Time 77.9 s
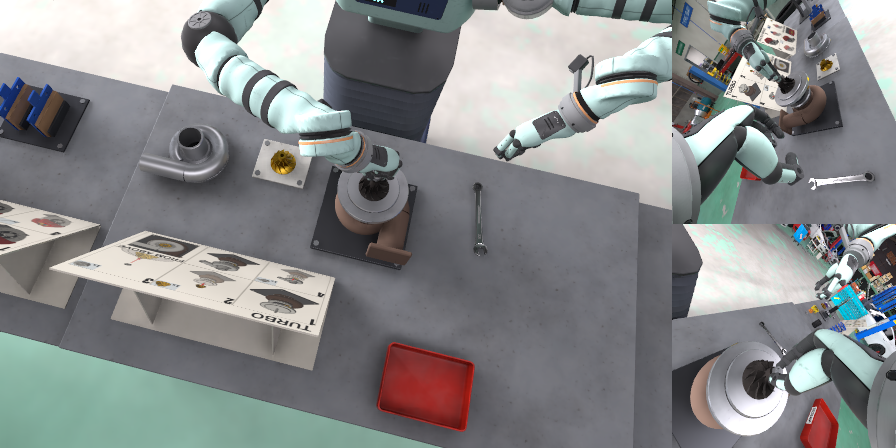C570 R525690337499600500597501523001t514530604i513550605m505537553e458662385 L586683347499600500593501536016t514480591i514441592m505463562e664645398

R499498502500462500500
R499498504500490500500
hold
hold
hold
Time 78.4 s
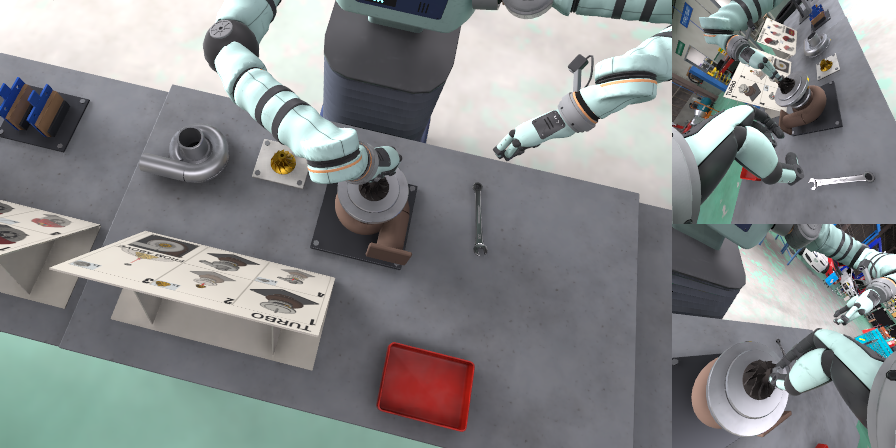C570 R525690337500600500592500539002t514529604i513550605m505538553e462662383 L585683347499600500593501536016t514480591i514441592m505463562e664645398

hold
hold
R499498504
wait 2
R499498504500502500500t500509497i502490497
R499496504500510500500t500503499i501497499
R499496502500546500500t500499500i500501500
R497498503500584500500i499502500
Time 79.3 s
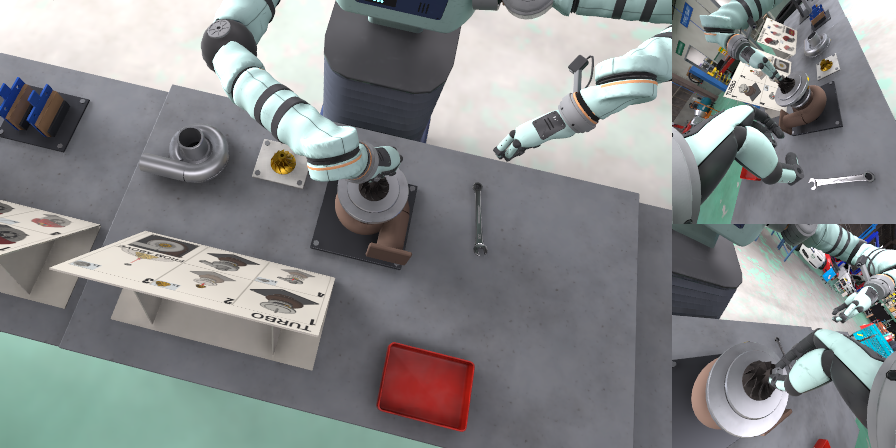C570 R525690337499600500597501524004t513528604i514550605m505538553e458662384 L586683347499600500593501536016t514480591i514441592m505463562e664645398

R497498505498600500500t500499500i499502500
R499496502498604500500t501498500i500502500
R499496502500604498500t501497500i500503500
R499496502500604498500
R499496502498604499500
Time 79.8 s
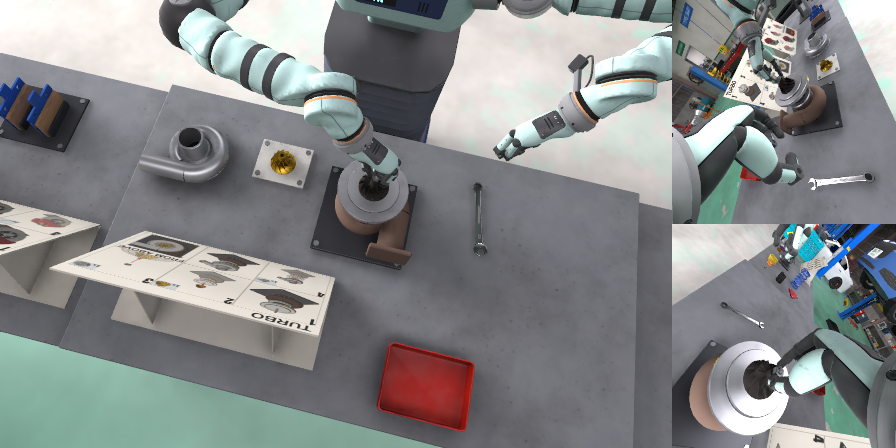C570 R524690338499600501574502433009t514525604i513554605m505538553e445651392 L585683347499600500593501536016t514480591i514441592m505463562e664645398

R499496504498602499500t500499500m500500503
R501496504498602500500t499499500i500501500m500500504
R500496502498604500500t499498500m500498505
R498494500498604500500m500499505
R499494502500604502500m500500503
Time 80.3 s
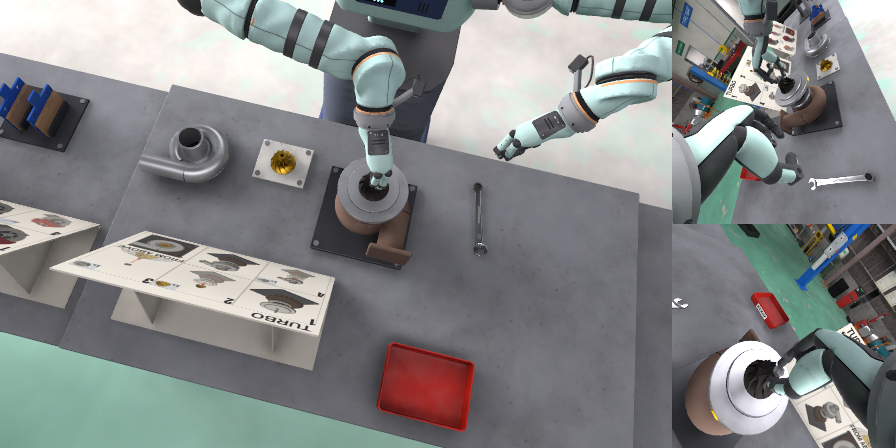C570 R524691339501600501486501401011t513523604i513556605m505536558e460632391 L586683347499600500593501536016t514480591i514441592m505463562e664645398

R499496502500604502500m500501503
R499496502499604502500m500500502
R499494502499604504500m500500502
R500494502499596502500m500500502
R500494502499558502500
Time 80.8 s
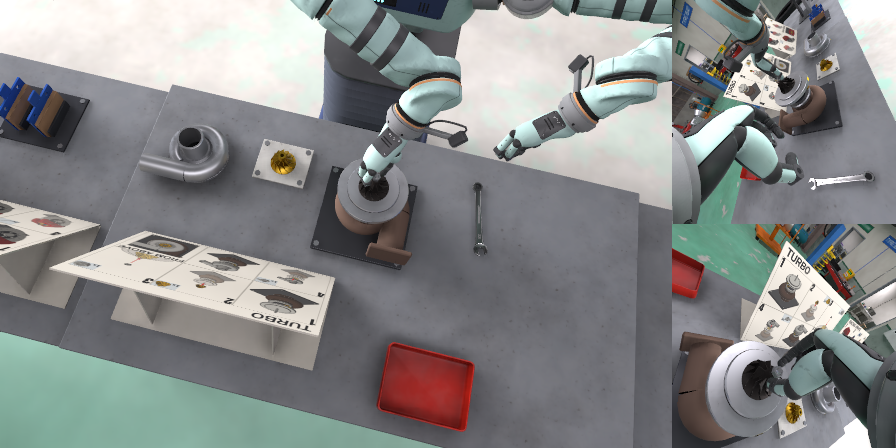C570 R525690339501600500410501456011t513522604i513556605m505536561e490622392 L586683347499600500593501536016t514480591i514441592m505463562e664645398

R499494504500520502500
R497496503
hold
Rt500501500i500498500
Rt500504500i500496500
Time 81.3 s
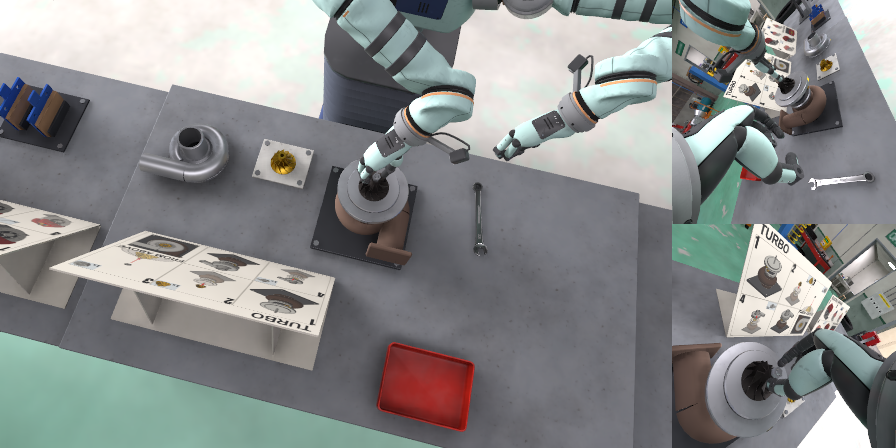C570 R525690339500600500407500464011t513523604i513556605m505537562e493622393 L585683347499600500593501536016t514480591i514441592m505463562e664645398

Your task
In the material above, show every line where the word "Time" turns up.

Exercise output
Time 77.9 s
Time 78.4 s
Time 79.3 s
Time 79.8 s
Time 80.3 s
Time 80.8 s
Time 81.3 s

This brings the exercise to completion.